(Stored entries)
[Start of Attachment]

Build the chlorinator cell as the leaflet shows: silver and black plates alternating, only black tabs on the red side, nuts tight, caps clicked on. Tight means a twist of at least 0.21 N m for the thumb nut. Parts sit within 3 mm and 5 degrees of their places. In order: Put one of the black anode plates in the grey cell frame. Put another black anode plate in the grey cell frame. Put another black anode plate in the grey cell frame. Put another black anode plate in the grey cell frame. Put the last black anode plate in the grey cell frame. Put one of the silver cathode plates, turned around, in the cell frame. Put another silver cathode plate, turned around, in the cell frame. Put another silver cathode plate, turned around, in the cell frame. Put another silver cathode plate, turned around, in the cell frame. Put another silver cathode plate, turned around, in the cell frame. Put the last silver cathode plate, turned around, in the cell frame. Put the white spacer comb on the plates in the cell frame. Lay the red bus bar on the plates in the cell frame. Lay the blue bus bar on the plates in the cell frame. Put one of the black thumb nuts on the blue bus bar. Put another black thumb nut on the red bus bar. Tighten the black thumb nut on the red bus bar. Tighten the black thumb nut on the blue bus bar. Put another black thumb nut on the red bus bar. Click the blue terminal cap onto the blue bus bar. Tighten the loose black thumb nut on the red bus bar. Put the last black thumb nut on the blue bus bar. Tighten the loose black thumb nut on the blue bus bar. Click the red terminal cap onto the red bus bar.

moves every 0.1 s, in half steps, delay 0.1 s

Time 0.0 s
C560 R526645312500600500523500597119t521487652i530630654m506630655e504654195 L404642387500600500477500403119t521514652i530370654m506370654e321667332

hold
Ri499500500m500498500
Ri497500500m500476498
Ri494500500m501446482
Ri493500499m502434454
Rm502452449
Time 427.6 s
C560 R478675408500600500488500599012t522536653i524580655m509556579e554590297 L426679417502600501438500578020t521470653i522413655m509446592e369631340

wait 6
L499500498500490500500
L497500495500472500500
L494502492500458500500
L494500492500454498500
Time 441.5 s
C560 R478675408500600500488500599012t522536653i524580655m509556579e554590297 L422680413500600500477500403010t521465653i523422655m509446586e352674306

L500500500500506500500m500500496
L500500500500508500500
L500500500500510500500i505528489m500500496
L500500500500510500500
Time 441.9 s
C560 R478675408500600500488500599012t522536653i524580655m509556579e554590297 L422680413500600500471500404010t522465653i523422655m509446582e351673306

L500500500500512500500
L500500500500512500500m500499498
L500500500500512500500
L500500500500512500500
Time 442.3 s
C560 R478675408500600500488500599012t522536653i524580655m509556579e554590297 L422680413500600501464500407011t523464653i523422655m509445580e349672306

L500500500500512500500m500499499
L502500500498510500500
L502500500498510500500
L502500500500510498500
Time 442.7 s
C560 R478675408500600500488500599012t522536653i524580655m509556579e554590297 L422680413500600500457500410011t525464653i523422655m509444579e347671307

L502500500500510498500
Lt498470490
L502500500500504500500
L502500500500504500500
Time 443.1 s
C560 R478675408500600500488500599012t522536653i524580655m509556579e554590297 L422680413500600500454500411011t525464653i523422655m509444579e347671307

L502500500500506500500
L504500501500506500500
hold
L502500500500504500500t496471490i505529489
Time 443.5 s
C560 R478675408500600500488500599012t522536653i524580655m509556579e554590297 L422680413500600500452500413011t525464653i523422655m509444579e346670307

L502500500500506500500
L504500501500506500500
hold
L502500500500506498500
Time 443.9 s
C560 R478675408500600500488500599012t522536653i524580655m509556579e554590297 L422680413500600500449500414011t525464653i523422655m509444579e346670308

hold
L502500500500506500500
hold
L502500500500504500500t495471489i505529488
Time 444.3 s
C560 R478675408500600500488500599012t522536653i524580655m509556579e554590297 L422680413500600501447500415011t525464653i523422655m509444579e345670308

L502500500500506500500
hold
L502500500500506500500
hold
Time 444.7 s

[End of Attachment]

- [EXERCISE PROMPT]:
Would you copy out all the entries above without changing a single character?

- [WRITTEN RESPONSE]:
Build the chlorinator cell as the leaflet shows: silver and black plates alternating, only black tabs on the red side, nuts tight, caps clicked on. Tight means a twist of at least 0.21 N m for the thumb nut. Parts sit within 3 mm and 5 degrees of their places. In order: Put one of the black anode plates in the grey cell frame. Put another black anode plate in the grey cell frame. Put another black anode plate in the grey cell frame. Put another black anode plate in the grey cell frame. Put the last black anode plate in the grey cell frame. Put one of the silver cathode plates, turned around, in the cell frame. Put another silver cathode plate, turned around, in the cell frame. Put another silver cathode plate, turned around, in the cell frame. Put another silver cathode plate, turned around, in the cell frame. Put another silver cathode plate, turned around, in the cell frame. Put the last silver cathode plate, turned around, in the cell frame. Put the white spacer comb on the plates in the cell frame. Lay the red bus bar on the plates in the cell frame. Lay the blue bus bar on the plates in the cell frame. Put one of the black thumb nuts on the blue bus bar. Put another black thumb nut on the red bus bar. Tighten the black thumb nut on the red bus bar. Tighten the black thumb nut on the blue bus bar. Put another black thumb nut on the red bus bar. Click the blue terminal cap onto the blue bus bar. Tighten the loose black thumb nut on the red bus bar. Put the last black thumb nut on the blue bus bar. Tighten the loose black thumb nut on the blue bus bar. Click the red terminal cap onto the red bus bar.

moves every 0.1 s, in half steps, delay 0.1 s

Time 0.0 s
C560 R526645312500600500523500597119t521487652i530630654m506630655e504654195 L404642387500600500477500403119t521514652i530370654m506370654e321667332

hold
Ri499500500m500498500
Ri497500500m500476498
Ri494500500m501446482
Ri493500499m502434454
Rm502452449
Time 427.6 s
C560 R478675408500600500488500599012t522536653i524580655m509556579e554590297 L426679417502600501438500578020t521470653i522413655m509446592e369631340

wait 6
L499500498500490500500
L497500495500472500500
L494502492500458500500
L494500492500454498500
Time 441.5 s
C560 R478675408500600500488500599012t522536653i524580655m509556579e554590297 L422680413500600500477500403010t521465653i523422655m509446586e352674306

L500500500500506500500m500500496
L500500500500508500500
L500500500500510500500i505528489m500500496
L500500500500510500500
Time 441.9 s
C560 R478675408500600500488500599012t522536653i524580655m509556579e554590297 L422680413500600500471500404010t522465653i523422655m509446582e351673306

L500500500500512500500
L500500500500512500500m500499498
L500500500500512500500
L500500500500512500500
Time 442.3 s
C560 R478675408500600500488500599012t522536653i524580655m509556579e554590297 L422680413500600501464500407011t523464653i523422655m509445580e349672306

L500500500500512500500m500499499
L502500500498510500500
L502500500498510500500
L502500500500510498500
Time 442.7 s
C560 R478675408500600500488500599012t522536653i524580655m509556579e554590297 L422680413500600500457500410011t525464653i523422655m509444579e347671307

L502500500500510498500
Lt498470490
L502500500500504500500
L502500500500504500500
Time 443.1 s
C560 R478675408500600500488500599012t522536653i524580655m509556579e554590297 L422680413500600500454500411011t525464653i523422655m509444579e347671307

L502500500500506500500
L504500501500506500500
hold
L502500500500504500500t496471490i505529489
Time 443.5 s
C560 R478675408500600500488500599012t522536653i524580655m509556579e554590297 L422680413500600500452500413011t525464653i523422655m509444579e346670307

L502500500500506500500
L504500501500506500500
hold
L502500500500506498500
Time 443.9 s
C560 R478675408500600500488500599012t522536653i524580655m509556579e554590297 L422680413500600500449500414011t525464653i523422655m509444579e346670308

hold
L502500500500506500500
hold
L502500500500504500500t495471489i505529488
Time 444.3 s
C560 R478675408500600500488500599012t522536653i524580655m509556579e554590297 L422680413500600501447500415011t525464653i523422655m509444579e345670308

L502500500500506500500
hold
L502500500500506500500
hold
Time 444.7 s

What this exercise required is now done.